Feature Matching for Auto-Stitching Photo Mosaics

For Computational Photography, 15-463 (Project 4)

Carnegie Mellon University                                  jmm59@pitt.edu

 

Image Rectification

First thing to do for this project was to compute homographies between pairs of images.  A homography is a transformation matrix which tells one image how to align itself with another image, based on correspondence points found in the image overlaps.  To test the homographies, I used them to ‘rectify’ images.  In my examples, I took pictures that contained square objects at an angle to the camera.  Then I transformed them so that the squares were once again ‘square.’

 

For this project, I automatically calculate the transformation for alignment between two images.  I will demonstrate each step with sample images. 

 

Given two images with a portion of overlap:

 

 

I first detect corners using the Harris Interest Point Detector (provided by our teacher).  This results in a very large number of points:

Next Adaptive Non-Maximal Suppression is implemented, which picks the strongest 500 corners in an even distribution across the entire image.

 

I then extract feature descriptors from each of the 500 points.  These consist of 8x8 blocks, sampled from a blurred version of the surrounding 40x40 patch of pixels around each point.  These descriptors are normalized for bias and gain to account for inconsistencies in lighting between the two images.

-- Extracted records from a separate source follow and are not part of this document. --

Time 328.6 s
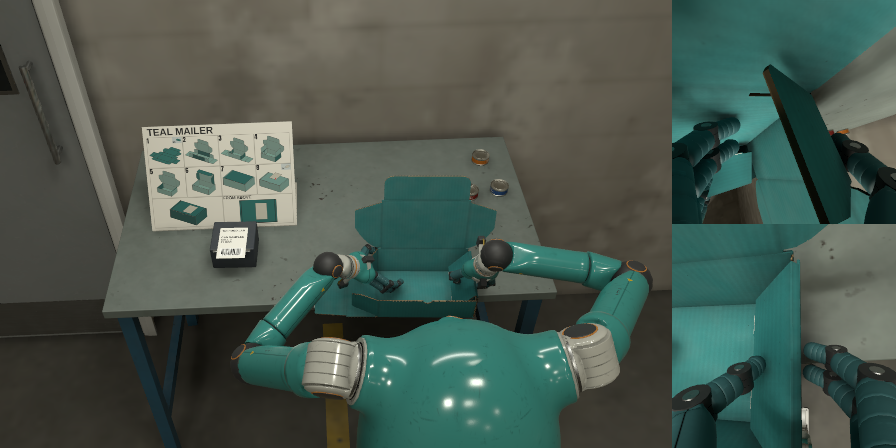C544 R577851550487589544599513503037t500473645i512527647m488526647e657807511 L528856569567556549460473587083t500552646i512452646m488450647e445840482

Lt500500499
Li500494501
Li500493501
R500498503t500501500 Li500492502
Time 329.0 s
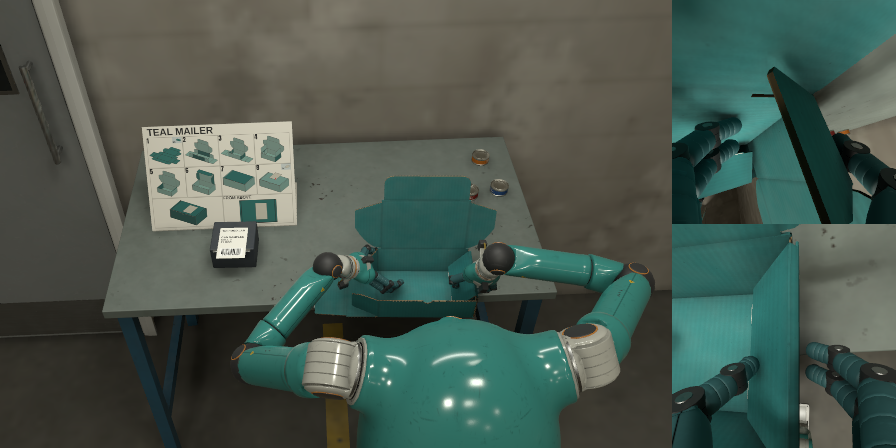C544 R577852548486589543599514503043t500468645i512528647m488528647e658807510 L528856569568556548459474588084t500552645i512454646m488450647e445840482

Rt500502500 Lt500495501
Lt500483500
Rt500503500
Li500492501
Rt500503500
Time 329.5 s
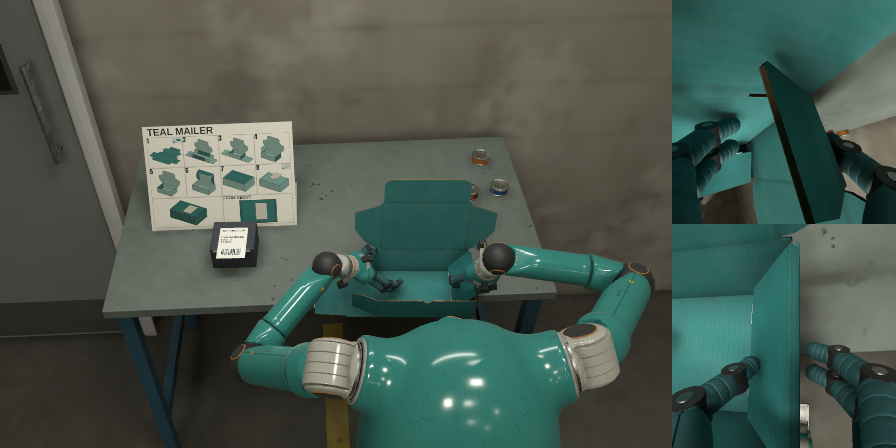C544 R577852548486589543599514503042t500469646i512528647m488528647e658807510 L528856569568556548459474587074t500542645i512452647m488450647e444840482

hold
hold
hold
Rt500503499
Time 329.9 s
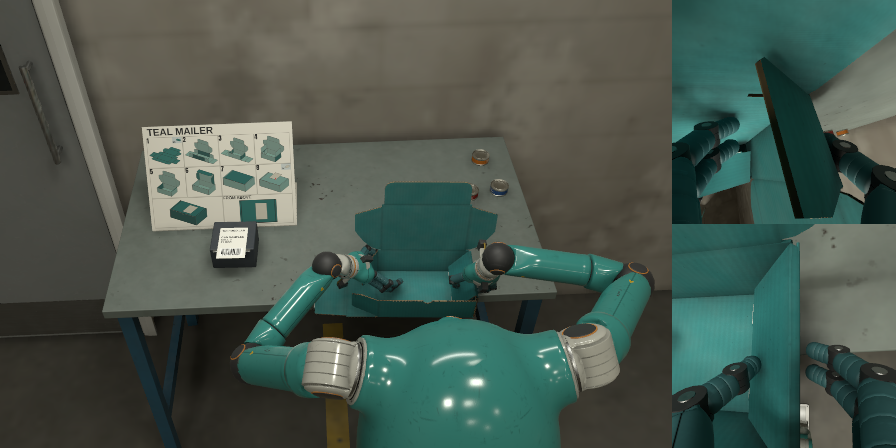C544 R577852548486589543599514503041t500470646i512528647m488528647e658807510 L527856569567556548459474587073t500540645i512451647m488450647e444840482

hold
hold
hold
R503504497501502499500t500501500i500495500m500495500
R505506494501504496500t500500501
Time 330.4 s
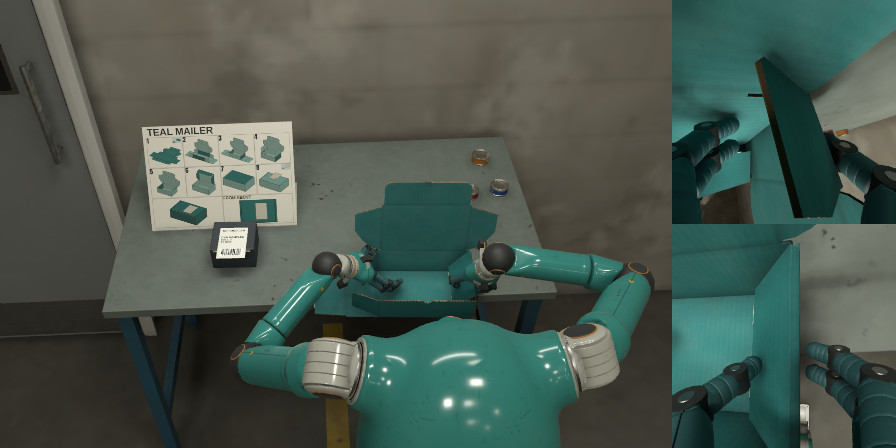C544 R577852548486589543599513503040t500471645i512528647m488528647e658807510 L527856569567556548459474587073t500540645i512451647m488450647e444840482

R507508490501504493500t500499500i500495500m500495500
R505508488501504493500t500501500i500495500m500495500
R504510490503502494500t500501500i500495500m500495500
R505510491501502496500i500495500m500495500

Here is the collection of all 500 feature descriptors for the second image:

Next, we compare each feature descriptor with potential matches from the other image.  The ratio of the bestMatch/secondBestMatch is used to determine whether these points are truly useful; if the ratio is less than a threshold (here we used 0.6) then the match is retained.

 

Our list of matches now looks very accurate, but a mismatch between even one pair of points can completely ruin the homography calculation.  Therefore, we first use RANSAC to calculate sets of matches that have near-identical translations.  The largest set then represents the points that are true correspondences, and the homography is calculated from this set.

 

In the following images, a point of any color is one of the evenly-distributed 500.  Blue and yellow points represent those selected as matching with a point on the other image.  And yellow points are those belonging to the set selected by RANSAC for the final homography computation.

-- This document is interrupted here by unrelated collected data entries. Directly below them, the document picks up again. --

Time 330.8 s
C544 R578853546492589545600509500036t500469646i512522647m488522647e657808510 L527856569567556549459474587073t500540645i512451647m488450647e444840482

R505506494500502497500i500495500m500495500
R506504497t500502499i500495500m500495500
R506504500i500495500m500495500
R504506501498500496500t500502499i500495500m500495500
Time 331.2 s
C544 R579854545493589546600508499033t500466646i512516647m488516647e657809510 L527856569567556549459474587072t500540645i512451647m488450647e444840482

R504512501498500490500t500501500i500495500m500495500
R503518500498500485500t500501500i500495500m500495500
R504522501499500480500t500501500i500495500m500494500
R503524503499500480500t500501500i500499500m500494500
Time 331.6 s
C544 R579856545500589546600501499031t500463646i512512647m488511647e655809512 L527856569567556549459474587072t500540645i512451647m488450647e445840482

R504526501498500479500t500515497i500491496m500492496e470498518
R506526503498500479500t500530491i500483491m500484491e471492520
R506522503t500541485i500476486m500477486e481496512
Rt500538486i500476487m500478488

Once our homography has been calculated, the program proceeds in the same way as our last assignment, transforming and stitching the images together to form a panorama.  The difference is that correspondence points no longer need to be determined by hand!

 

 

Completed Autostitched Panoramas:

I noticed that my algorithm had a progressively harder time finding correspondence between images the further the image is from the middle.  This is why the living room panorama does not include the far left and right images.  The most likely reason for this is that I add images one at a time, and each time I’m adding an image I compare it with the current mosaic.  Therefore the image it should match up with is already transformed, as well as only a portion of the entire focus.  Probably I would get better results if I were to compute homographies between each image that borders another, and then put them all into the mosaic at the same time (chaining the transformations down the homographies).